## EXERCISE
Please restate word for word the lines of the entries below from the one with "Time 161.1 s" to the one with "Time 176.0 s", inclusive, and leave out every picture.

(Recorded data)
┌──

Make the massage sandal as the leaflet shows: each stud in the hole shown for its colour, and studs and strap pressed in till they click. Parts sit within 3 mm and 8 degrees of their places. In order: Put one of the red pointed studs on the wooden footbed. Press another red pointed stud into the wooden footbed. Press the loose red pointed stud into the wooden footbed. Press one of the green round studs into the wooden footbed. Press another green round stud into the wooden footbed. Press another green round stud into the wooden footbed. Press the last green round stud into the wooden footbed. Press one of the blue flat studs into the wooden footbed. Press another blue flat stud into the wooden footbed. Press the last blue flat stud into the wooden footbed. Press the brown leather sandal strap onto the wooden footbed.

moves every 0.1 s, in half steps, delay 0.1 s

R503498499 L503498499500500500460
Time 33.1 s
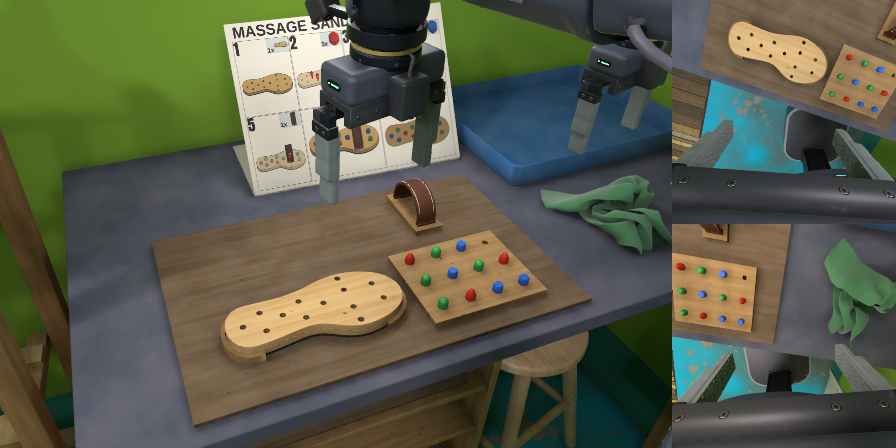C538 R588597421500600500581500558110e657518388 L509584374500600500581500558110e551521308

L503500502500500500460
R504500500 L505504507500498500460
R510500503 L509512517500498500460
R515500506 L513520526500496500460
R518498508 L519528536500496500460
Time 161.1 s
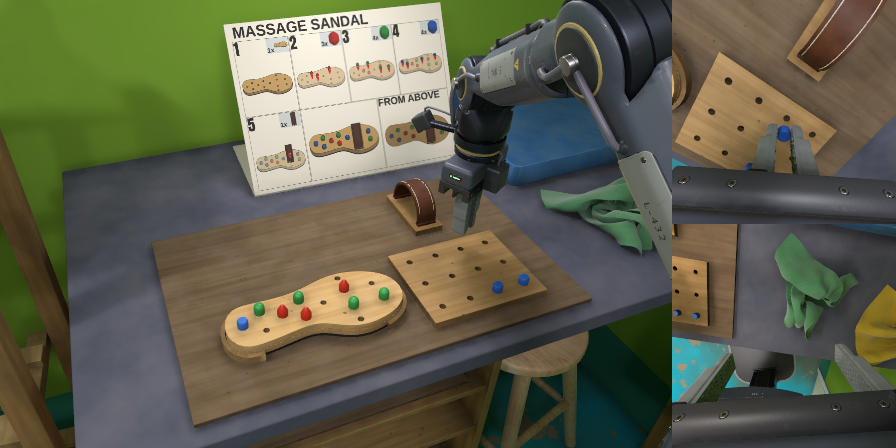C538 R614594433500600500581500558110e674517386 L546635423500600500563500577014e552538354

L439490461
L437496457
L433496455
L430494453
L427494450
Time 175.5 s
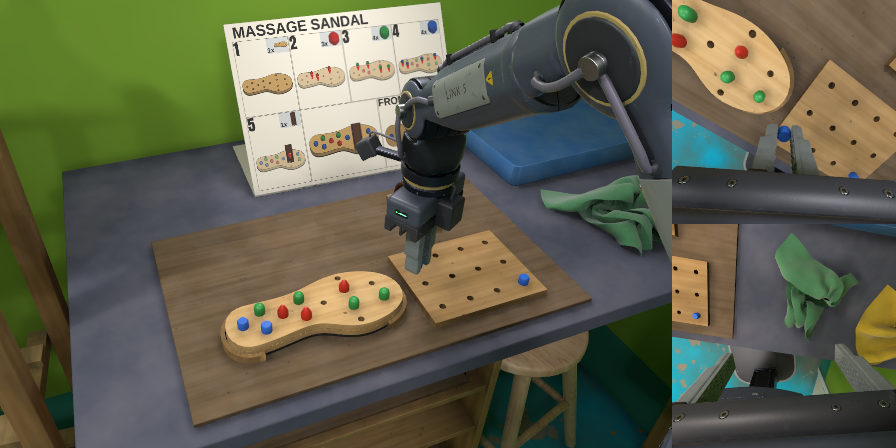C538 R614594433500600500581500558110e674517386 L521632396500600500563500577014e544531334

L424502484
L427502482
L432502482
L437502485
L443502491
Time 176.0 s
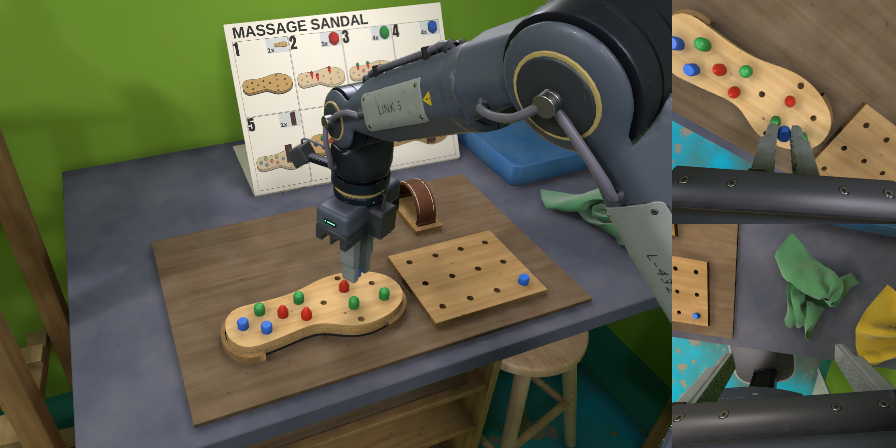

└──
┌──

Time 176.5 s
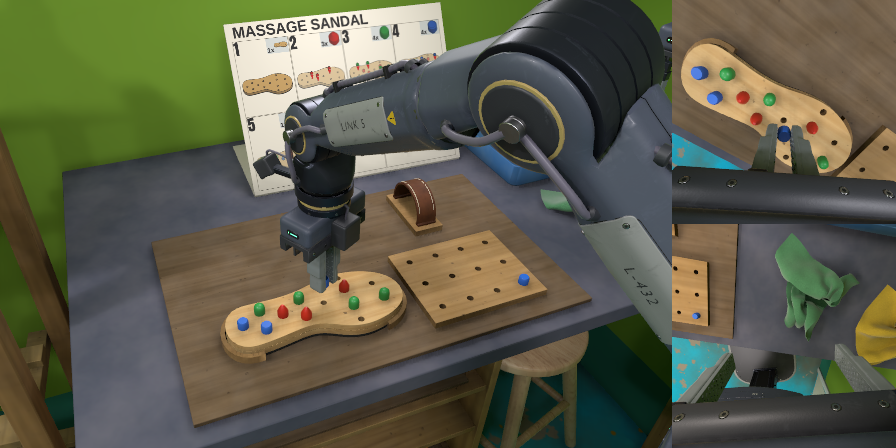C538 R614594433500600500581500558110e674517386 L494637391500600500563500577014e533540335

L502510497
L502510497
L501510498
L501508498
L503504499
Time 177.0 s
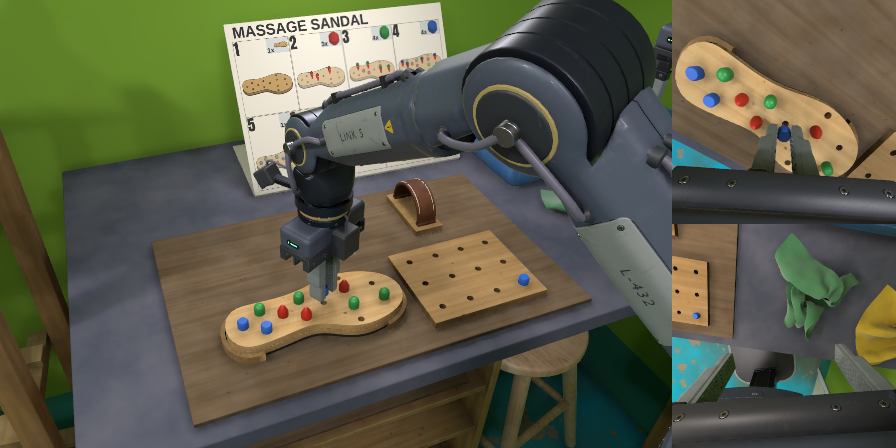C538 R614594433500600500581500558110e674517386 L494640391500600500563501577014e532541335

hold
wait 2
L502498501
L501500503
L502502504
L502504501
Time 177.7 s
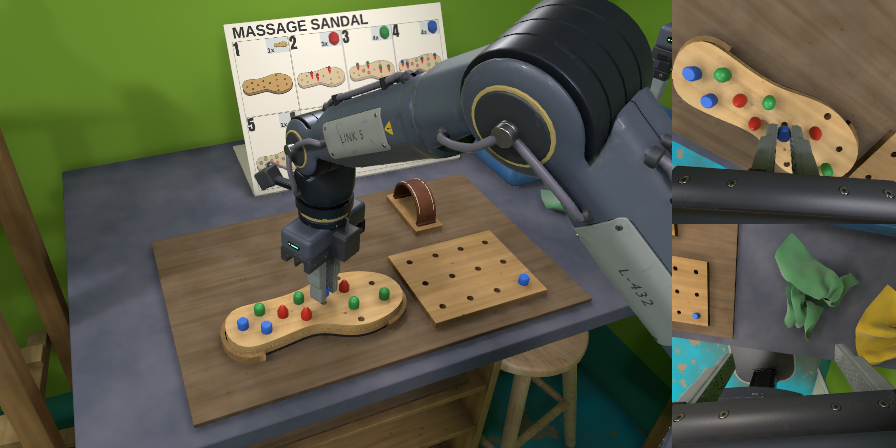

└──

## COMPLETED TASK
Time 161.1 s
C538 R614594433500600500581500558110e674517386 L546635423500600500563500577014e552538354

L439490461
L437496457
L433496455
L430494453
L427494450
Time 175.5 s
C538 R614594433500600500581500558110e674517386 L521632396500600500563500577014e544531334

L424502484
L427502482
L432502482
L437502485
L443502491
Time 176.0 s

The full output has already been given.